DocketNumber: 65676
Judges: Carley, Deen
Filed Date: 7/6/1983
Status: Precedential
Modified Date: 11/8/2024
dissenting.
I respectfully dissent from the majority opinion. In affirming the trial court’s award of a directed verdict for appellee, the majority holds that Ms. Hagans’ testimony regarding the truck’s after-collision value was non-probative because the basis for her opinion that the truck was then worth $5,000 was not stated. The majority apparently overlooks Ms. Hagans’ testimony that her extensive comparison shopping prior to purchasing the truck familiarized her with the values of similar trucks in undamaged condition, and that on this basis she was of the opinion that in the year since the truck’s purchase it had depreciated from the $11,000 value represented by the purchase price to $9,000; and the further fact that the actual damages alleged in the complaint were in the amount of $4,066.13, with the insurer paying $3,900 in compensation.
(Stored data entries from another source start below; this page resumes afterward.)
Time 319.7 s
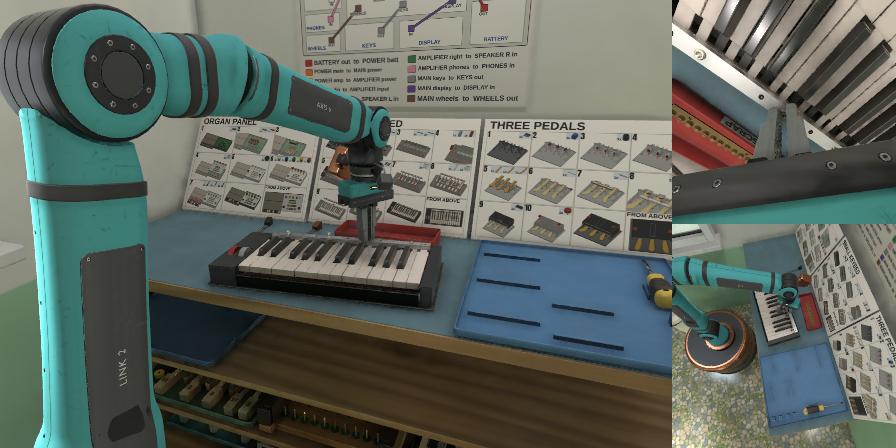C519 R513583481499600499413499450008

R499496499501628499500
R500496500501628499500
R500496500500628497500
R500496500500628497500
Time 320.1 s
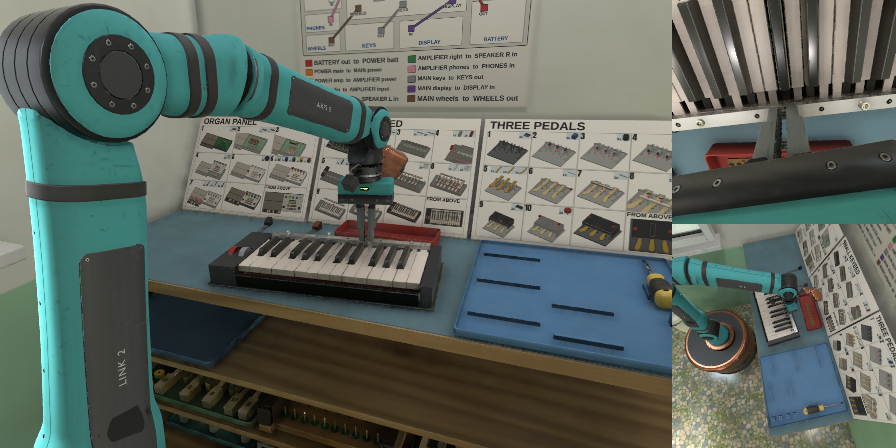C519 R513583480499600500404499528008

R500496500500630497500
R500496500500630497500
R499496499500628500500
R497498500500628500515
It would seem obvious that Ms. Hagans arrived at the $5,000 figure by subtracting the approximately $4,000 in actual damages from the $9,000 value which, on the basis of her comparison-shopping experience, she had assigned to the truck after one year of depreciation but before it was damaged. This would seem sufficient to fulfill the requirements of Reed v. Piper, 145 Ga. App. 75 (243 SE2d 257) (1978) and Toney v. Johns, 153 Ga. App. 880 (267 SE2d 298) (1980), as well as those of OCGA § 24-9-66 (Code Ann. § 38-1709), and would provide the support (although not in tangible form) required by Nail v. Hiers, 116 Ga. App. 522 (157 SE2d 771) (1967). The jury could and should have been allowed to use this evidence in the light of their general knowledge and experience, which they possess in common with the rest of mankind, in their deliberation to a verdict.
For this reason, I respectfully dissent. I am authorized to state that Presiding Judge McMurray joins in this dissent.